I lost weight in my teens by just having a couple of ryvita with cheese and a refridgerated Mars bar for my tea.
Dawn French is about as sexy as Lenny Henry. And that's nothing to do with her weight.
Have they done a Health and Safety risk assessment of these cookery lessons?
Hot cookers, sharp knives, corned beef tins (only halal ones, of course) - should schools expose our innocent little ones to such dangers?
Garfer:
They'd just say "Pukka Tucker" all day.
Gary Rhodes .. a spiky haired Tosser??
He's not that good!
Murph:
Police?
You had me worried there until I realised you were referring to Sting.
I see you agree with Garfer about Gary.
Geoff:
Did 'refridgerating' the Mars Bar reduce the number of calories?
Oh, and I'm a stone and a quarter lighter than I was last September, by simply eating less.
I fail to understand the 'no pain no gain' label. The pain I am feeling at the moment seems due to my body trying to ensure that I lose a stone this week.
Stitch:
Just missed you there.
As an ex science teacher I can confirm that severed fingers, blinding and asphyxiation are perfectly OK - as long as the Risk Assessment and the COSHH sheets have been filled in and signed.
Stitch 2:
Excellent!
And you did it all without financial incentive or extra cookery lessons.
Dave:
Everyone's sneaking in today!
Ha Ha ..very good - hope it doesn't hurt when I laugh.

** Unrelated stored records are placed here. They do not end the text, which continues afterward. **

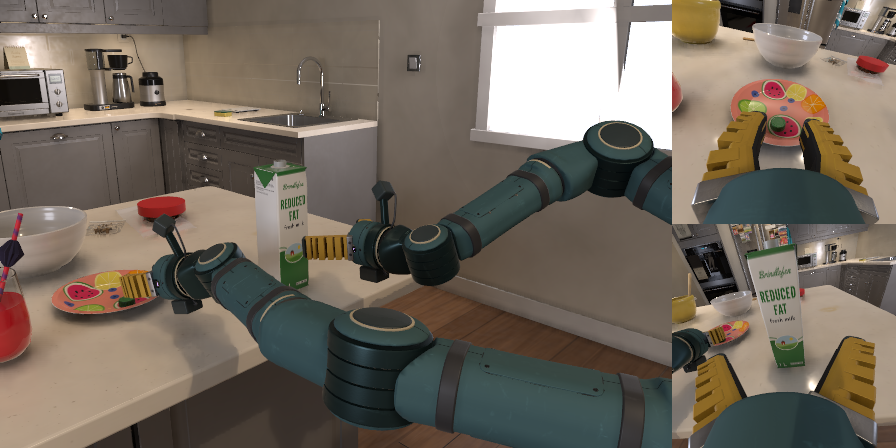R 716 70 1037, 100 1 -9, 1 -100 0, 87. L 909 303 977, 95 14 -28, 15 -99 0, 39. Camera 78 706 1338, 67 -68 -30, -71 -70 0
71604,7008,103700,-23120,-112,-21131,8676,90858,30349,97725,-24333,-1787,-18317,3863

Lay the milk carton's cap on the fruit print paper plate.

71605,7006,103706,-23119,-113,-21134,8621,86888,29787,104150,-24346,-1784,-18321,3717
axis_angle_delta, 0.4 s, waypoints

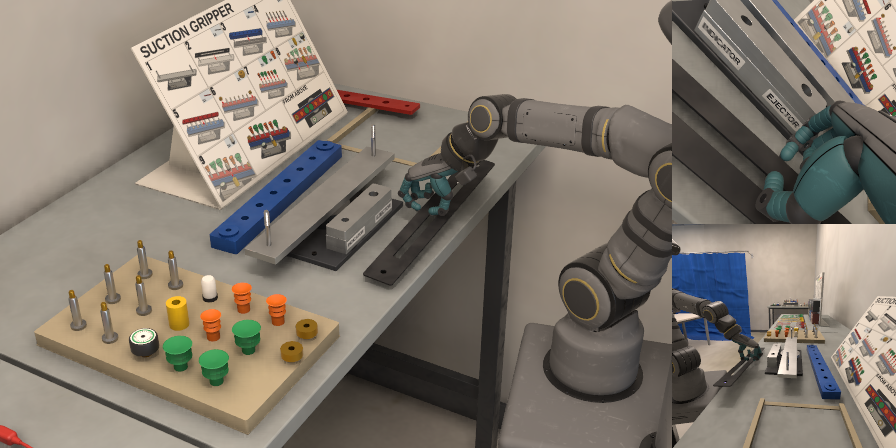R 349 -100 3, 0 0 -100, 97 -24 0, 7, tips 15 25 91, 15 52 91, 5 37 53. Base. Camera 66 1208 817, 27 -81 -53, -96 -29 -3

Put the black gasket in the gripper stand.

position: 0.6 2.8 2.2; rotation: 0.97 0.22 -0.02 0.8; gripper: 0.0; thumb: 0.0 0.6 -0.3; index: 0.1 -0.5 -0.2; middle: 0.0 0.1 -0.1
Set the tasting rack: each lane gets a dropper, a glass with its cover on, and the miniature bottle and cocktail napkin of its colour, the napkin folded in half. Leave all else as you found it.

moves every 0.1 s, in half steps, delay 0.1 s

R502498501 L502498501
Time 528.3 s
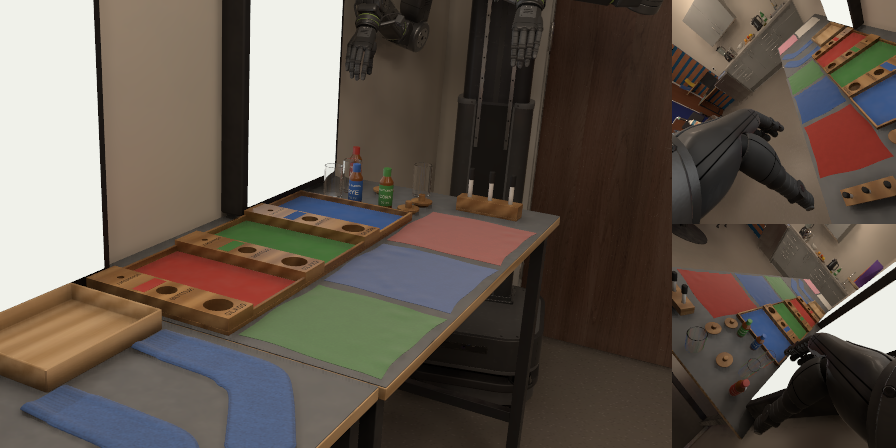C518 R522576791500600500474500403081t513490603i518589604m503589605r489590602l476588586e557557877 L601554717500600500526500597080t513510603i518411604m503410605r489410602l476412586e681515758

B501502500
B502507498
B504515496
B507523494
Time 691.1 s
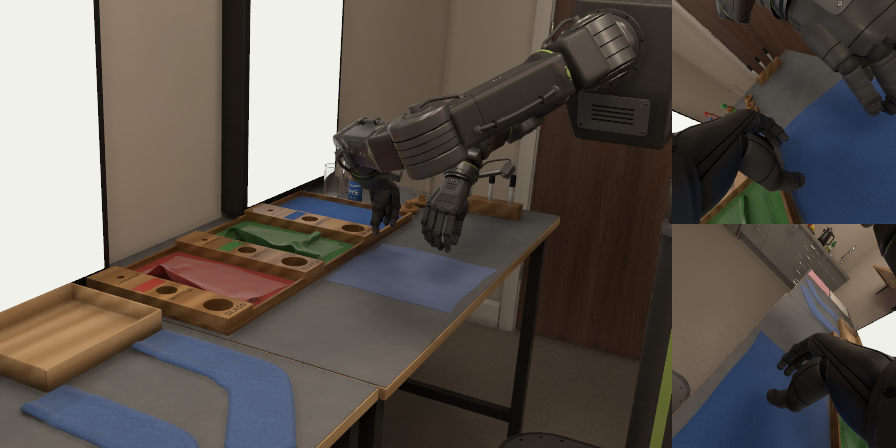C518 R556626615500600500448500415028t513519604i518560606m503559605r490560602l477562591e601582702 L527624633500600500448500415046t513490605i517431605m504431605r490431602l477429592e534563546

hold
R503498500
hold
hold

*greedily keeps Giada all to himself, sends Mario Batali in her stead*
in that picture of Gary, is that his big toe sticking out at the bottom right or his . . .eh? eh? It isn't is it? surely not!
Har, har, har!
That's some chippolata. Our Gaz has hidden talents.
Ziggi:
Oh NO!
That is certainly a fine protruberance. Perhaps we should reassess Gary's assets.
Garfer:
Your interest seems a tad prurient for a full blooded hetero ( I was assured of your preferences by our ex pal mj)
I'm just jealous.
Gaz could lasso stampeding wildebeest with that schlong.

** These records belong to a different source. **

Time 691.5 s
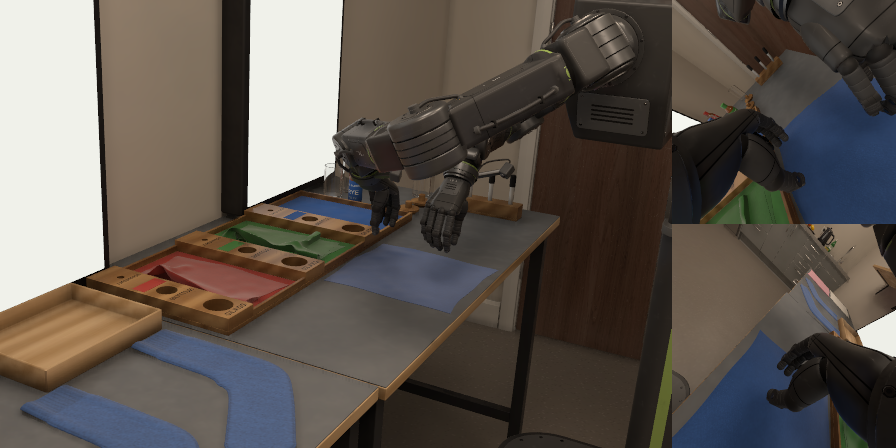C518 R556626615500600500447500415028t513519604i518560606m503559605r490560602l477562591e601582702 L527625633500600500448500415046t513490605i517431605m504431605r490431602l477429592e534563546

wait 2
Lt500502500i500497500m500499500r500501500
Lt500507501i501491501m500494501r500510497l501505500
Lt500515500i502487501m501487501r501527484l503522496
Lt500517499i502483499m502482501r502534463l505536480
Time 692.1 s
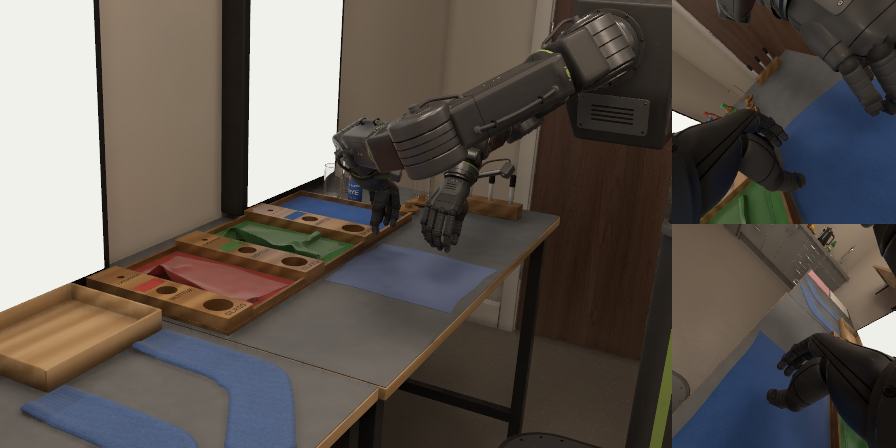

..or stampede wild lasses ... don't worry - I bet he doesn't drive a Daimler!
EX-pal?
I think not!
Welcome back - Blogland is a brighter place today (corny but true!)
All this Celeb-Chef stuff is odd.It's The New Rock&Roll?

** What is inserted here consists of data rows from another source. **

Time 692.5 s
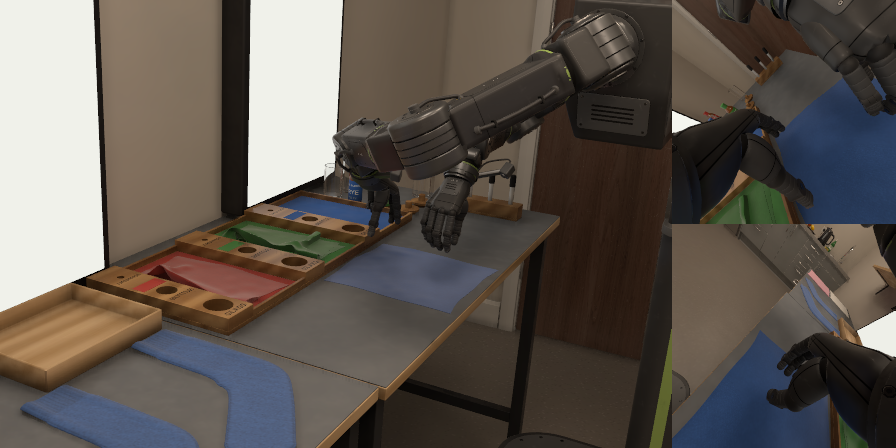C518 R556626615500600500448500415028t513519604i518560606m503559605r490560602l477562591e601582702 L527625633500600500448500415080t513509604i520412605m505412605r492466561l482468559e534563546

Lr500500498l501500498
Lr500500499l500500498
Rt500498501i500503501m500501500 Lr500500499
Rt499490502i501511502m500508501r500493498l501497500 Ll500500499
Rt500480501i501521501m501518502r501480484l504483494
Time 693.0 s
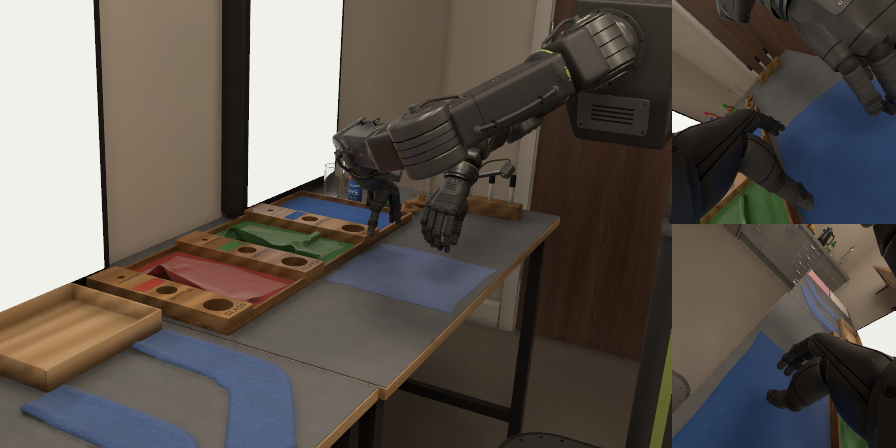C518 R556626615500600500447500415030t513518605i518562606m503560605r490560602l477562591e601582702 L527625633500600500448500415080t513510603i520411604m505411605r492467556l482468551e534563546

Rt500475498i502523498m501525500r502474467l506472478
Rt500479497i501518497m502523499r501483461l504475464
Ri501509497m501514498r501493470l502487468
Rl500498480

(I Bet) if you run & switch the telly on, Bono will be cooking us Shepards Pie @ this very moment..........The World's Gone Mad!
That is his toe sticking out the end of his Toga isn't it?
I would like to make sure that every obese child has read Lord Of The Flies in school so that they won't be surprised when the Apocalypse starts. We need those fatties to survive the Nuclear Winter. SSSh..loose lips and all that eh.
Tony:
Did you see Midge Ure on Celebrity Master Chef?
He was very good - but strangely diminished.
Do I call you SS now?
Your headress suggests that you may be wearing a toga as well.
Interesting idea about survival of the fatties. Do you think they'll get the last laugh?
I like the holy diet very much. I lost a lot of weight as a teenager by falling desperately in love with the prettiest, cleverest, most unobtainable girl in the school. I didn't eat properly for weeks on end. Wouldn't recommend it.
I'm just off to gouge my eyes out so I never have to see anything as ghastly as that picture of the simpering tosser Rhodes again.
Malc:
I can empathise with that!
Having an unlucky experience in leurve took off pounds. When I got happy again I had to use discipline to avoid getting them back.